Primary LanguagePython

Fakeddit

Kai Nakamura, Sharon Levy, and William Yang Wang. 2019. r/Fakeddit: A New Multimodal Benchmark Dataset for Fine-grained Fake News Detection It's not a subreddit. It's named Fakeddit because Fake News + Reddit = Fakeddit

Paper: https://arxiv.org/abs/1911.03854

Our lab: http://nlp.cs.ucsb.edu/index.html

Getting Started

Follow the instructions to download the dataset. You can download text, metadata, comment data, and image data.

Note that released test set is public. Private test set is used for leaderboard.

Please let us know if you encounter any problems by opening an issue or by directly contacting us.

Installation

Download text, metadata, and comments

Download the v1.0 dataset from here

Download the comment data from here

Download image data

The *.tsv dataset files have an image_url column which contain the image urls.

For convenience, we have provided a script which will download the images for you. Please follow the instructions if you would like to use the attached script.

Fork or clone this repository and install required python libraries

$ git clone https://github.com/entitize/Fakeddit
$ cd Fakeddit
$ pip install -r requirements.txt

Copy image_downloader.py to the same directory/folder as where you downloaded the tsv files.

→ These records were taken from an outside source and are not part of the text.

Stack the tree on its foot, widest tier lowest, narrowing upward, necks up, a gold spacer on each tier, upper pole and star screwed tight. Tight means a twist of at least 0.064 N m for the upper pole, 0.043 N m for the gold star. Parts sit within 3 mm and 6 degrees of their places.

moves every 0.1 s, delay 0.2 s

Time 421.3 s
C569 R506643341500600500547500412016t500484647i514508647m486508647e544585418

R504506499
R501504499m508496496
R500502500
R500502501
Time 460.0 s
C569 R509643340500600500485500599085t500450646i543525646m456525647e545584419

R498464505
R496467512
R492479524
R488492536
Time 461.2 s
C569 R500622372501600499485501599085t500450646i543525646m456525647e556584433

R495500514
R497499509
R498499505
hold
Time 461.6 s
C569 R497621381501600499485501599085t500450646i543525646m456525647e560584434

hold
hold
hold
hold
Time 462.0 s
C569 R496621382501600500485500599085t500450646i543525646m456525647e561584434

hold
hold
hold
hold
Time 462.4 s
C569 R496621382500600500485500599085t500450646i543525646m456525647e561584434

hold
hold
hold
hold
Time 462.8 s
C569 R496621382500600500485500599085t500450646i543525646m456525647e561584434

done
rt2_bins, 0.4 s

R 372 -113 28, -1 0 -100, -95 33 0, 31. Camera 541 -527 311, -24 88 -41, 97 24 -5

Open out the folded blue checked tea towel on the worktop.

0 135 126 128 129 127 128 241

Run image_downloader.py in the new directory/folder

$ python image_downloader.py file

substitute file with either train.tsv, validate.tsv, or test.tsv

Note that you must run the image_downloader.py script 3 times to download the entire public dataset

Usage

train.tsv, validate.tsv, and test.tsv contain text and metadata for the training, validation, and public testing datasets respectively.

comments.tsv consists of comments made by Reddit users on submissions in the entire released dataset. Use the submission_id column to identify which submission the comment is associated with. Note that one submission can have zero, one, or multiple comments.